Qualified dividends are ordinary dividends that are subject to the 5% or 15% maximum tax rates that apply to net capital gains. These dividends are reported in box 1b of Form 1099-DIV.
In order to be considered a qualified dividend, the following tests must be met:
The dividends must have been paid by a U.S. corporation or a qualified foreign corporation (including foreign personal holding companies and foreign investment companies). A qualified foreign corporation must be incorporated in a U.S. possession, must be eligible for the benefits of a comprehensive income tax treaty the U.S. has with that country (listed in Publication 550, Investment Income and Expenses, under Tax Treaties), or its stock (including ADRs) must be readily tradable on an established securities exchange in the U.S.
The dividends must not be specifically excluded under dividends that do not qualify (see below).
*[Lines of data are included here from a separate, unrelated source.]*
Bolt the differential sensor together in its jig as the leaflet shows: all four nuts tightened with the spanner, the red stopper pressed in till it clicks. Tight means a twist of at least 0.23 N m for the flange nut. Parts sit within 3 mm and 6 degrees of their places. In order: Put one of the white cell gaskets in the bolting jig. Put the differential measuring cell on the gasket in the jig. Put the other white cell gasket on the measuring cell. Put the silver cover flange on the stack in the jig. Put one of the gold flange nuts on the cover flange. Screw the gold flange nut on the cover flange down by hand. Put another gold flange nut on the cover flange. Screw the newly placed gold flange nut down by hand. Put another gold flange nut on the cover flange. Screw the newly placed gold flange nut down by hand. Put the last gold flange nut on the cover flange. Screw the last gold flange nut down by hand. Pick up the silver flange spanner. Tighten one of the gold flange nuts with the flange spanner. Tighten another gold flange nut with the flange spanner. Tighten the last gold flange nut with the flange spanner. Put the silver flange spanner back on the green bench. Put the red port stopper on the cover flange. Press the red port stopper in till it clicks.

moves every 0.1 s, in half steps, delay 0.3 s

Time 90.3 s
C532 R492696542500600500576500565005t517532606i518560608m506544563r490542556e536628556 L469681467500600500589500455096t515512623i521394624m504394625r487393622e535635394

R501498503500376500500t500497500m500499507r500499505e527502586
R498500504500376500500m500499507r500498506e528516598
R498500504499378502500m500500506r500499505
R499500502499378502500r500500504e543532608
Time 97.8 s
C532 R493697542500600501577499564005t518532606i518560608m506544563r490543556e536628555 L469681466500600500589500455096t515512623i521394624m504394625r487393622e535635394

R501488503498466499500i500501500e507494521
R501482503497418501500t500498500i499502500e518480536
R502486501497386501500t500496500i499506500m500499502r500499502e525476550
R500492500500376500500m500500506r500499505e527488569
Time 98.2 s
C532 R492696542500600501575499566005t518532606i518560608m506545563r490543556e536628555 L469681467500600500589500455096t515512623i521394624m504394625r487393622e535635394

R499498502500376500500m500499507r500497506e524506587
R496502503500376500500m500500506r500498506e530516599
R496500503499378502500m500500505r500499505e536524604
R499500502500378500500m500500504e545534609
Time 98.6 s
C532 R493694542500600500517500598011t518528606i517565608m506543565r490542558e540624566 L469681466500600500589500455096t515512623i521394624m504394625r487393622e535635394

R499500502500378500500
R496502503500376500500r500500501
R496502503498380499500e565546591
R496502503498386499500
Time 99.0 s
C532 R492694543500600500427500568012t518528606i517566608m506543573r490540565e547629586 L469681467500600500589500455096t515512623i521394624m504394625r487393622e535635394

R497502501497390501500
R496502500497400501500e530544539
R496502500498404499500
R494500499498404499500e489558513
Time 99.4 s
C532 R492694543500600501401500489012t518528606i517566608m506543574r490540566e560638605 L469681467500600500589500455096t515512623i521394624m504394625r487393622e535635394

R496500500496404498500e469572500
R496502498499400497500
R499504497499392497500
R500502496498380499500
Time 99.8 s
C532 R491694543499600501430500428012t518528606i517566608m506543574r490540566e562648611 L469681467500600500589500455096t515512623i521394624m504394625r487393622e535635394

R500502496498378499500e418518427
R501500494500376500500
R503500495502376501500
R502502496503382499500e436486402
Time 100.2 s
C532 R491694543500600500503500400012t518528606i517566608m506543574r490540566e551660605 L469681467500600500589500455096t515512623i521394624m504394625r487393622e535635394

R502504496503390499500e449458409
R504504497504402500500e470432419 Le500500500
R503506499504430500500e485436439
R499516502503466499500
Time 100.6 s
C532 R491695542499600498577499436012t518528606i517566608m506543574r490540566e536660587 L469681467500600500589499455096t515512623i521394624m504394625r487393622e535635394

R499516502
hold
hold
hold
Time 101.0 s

You must meet the holding period requirement – you must have held the stock for at least 60 days during the 121-day period that begins 60 days before the ex-dividend date. For preferred stock, the holding period is 90 days during the 181-day period that begins 90 days before the ex-dividend date. Days on which your risk of loss is reduced do not count toward meeting the holding period requirement. Your risk of loss is reduced under any of the following conditions:
You had an option to sell, or had made, but not closed, a short sale of substantially identical stock.
You granted an option to buy substantially identical stock.
You hold one or more positions in substantially identical stock to reduce your risk of loss.
Dividends That Do Not Qualify
Dividends that are not treated as qualified dividends for purposes of the 5% or 15% tax rates include:
Capital gain distributions.
Dividends on deposits with savings and loan associations, or similar financial institutions. These are taxable as interest income.
Dividends from a tax-exempt organization or farmer’s cooperative.
Dividends on securities held by an employee stock ownership plan.
Dividends on shares for which you are obligated, under a short sale or otherwise, to make payments for positions in substantially similar stock.
Payments in lieu of dividends.
If you reinvest dividends and buy more stock, you will still have to report dividend income.
If you reinvest the dividends and buy additional stock at a price equal to its fair market value (market price) on the dividend date, you report the amount of the dividends as income.
If you have a dividend reinvestment plan that lets you buy more stock at a price lower than its fair market value, you report the fair market value of the additional stock on the dividend payment date as dividend income.
If under the dividend reinvestment plan, you can invest more cash to buy additional shares at less than their fair market value, you report as dividend income the difference between the cash you invest and the fair market value of the stock on the dividend payment date.